Mais pour réussir, il faut aussi emporter le soutien de la population, de toute la population dans sa diversité, et notamment des catégories populaires. Il faut convaincre, s’engager, faire de l’action climatique cette cause nationale qui rassemble, et donc prendre en compte le sentiment d’injustice à l’œuvre dans la société française. Rien n’est pire que d’ignorer l’injustice, de ne pas la voir ou de l’accepter. Nous ne sommes pas égaux face à la crise climatique. Les dépenses d’énergie pèsent bien plus sur les foyers modestes. Demain, il faudra passer à la voiture électrique. Comment faire lorsqu’elle coûte deux années de salaire ? Cette vérité-là doit être affrontée en des termes et par des actes qui parlent à chacun. L’acceptabilité de l’action climatique et de l’effort demandé est à ce prix. Jamais le combat du climat ne sera gagné hors de la justice sociale. La crise des gilets jaunes nous l’a appris. Il faut placer le monde rural et périphérique ainsi que les banlieues des grandes villes au premier rang des priorités de l’adaptation. Et mettre en place une fiscalité sur le patrimoine des Français les plus aisés dont le produit sera dédié au financement de l’adaptation à la crise climatique. Ce symbole et ce signe-là sont nécessaires pour réaffirmer le sens de la solidarité nationale.
La peur de l’avenir apparaît dans chaque enquête d’opinion, et en particulier chez les plus jeunes. Eux verront la fin du siècle. Ils ont raison de juger sévèrement l’inaction, la faiblesse des moyens, les atermoiements, le déni de réalité et d’angoisse.
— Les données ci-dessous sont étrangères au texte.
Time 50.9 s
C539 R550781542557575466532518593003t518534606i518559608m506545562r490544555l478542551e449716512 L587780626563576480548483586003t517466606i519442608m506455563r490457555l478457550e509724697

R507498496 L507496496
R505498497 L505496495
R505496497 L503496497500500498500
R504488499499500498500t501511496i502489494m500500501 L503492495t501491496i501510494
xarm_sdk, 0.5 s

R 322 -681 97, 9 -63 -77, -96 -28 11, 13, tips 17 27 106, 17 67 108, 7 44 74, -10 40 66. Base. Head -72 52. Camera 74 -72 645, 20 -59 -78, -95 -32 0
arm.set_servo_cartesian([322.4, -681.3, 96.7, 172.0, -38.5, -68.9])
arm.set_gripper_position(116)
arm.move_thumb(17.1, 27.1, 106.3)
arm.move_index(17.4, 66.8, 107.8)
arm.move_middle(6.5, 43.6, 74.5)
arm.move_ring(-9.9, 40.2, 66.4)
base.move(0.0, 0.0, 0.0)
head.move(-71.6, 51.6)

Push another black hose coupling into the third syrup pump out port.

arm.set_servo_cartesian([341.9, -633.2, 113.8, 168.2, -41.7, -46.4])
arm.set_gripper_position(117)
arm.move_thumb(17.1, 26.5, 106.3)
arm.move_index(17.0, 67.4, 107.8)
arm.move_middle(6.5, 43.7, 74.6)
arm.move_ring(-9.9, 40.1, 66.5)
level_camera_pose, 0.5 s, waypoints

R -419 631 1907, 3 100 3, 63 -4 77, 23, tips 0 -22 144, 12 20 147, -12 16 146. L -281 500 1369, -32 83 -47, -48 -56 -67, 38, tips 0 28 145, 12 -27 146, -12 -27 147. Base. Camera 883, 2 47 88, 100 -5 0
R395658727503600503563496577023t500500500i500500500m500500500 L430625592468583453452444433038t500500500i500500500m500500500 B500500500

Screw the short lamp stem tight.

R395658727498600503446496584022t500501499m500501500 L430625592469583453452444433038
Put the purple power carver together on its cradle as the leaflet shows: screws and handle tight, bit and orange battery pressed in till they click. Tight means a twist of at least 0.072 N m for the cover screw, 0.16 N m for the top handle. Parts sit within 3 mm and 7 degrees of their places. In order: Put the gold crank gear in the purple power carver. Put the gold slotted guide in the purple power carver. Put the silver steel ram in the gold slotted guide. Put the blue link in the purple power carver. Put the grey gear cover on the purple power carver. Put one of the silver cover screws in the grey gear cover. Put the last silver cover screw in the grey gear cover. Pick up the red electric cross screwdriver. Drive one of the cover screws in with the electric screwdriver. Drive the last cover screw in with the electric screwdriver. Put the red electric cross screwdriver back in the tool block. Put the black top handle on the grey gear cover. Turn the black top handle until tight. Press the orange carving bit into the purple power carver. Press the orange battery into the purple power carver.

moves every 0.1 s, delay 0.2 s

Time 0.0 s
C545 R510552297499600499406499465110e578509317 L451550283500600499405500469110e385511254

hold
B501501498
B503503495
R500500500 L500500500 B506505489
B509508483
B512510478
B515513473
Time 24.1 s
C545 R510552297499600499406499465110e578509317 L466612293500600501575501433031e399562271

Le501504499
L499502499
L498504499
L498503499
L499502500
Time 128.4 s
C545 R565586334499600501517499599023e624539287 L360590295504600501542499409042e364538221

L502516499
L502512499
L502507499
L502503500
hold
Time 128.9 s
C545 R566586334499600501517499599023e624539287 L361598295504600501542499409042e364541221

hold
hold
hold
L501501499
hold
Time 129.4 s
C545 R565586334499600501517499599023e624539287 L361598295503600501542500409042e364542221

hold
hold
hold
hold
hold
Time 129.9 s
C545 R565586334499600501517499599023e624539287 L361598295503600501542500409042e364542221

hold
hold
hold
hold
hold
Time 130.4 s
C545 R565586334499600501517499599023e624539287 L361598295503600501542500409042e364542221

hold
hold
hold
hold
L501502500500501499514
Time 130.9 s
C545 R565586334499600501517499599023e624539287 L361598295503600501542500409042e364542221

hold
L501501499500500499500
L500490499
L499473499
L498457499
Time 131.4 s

A horizon de leur vie, si nous échouons dans les années à venir à agir décisivement pour décarboner l’économie de notre planète, cette planète que nous chérissons deviendra pour une part inhabitable, notamment en Afrique, là où se trouvera quelque 40% de la population mondiale. Derrière l’accès à l’eau et à l’alimentation se posera alors directement la question de la paix. A la jeunesse, il faut apporter la réponse qu’elle attend, ne pas moquer ses emportements et son idéalisme, tracer au contraire avec elle un chemin d’engagement pour que le climat soit pour elle une reconquête, un projet pour chacun et pour tous, créer de la richesse pour sauver la planète. C’est maintenant qu’il faut agir, pas dans un an, pas en 2027, pas en calculant. Cela commence par la volonté politique, le sens du rassemblement, celui du dépassement aussi. Un jour, dans longtemps, j’espère que mes enfants, leurs enfants, leurs petits-enfants pédaleront comme je l’ai fait sur les routes des monts d’Arrée. Parce que nous aurons réussi ensemble. Donnons-nous, donnons leur cette chance.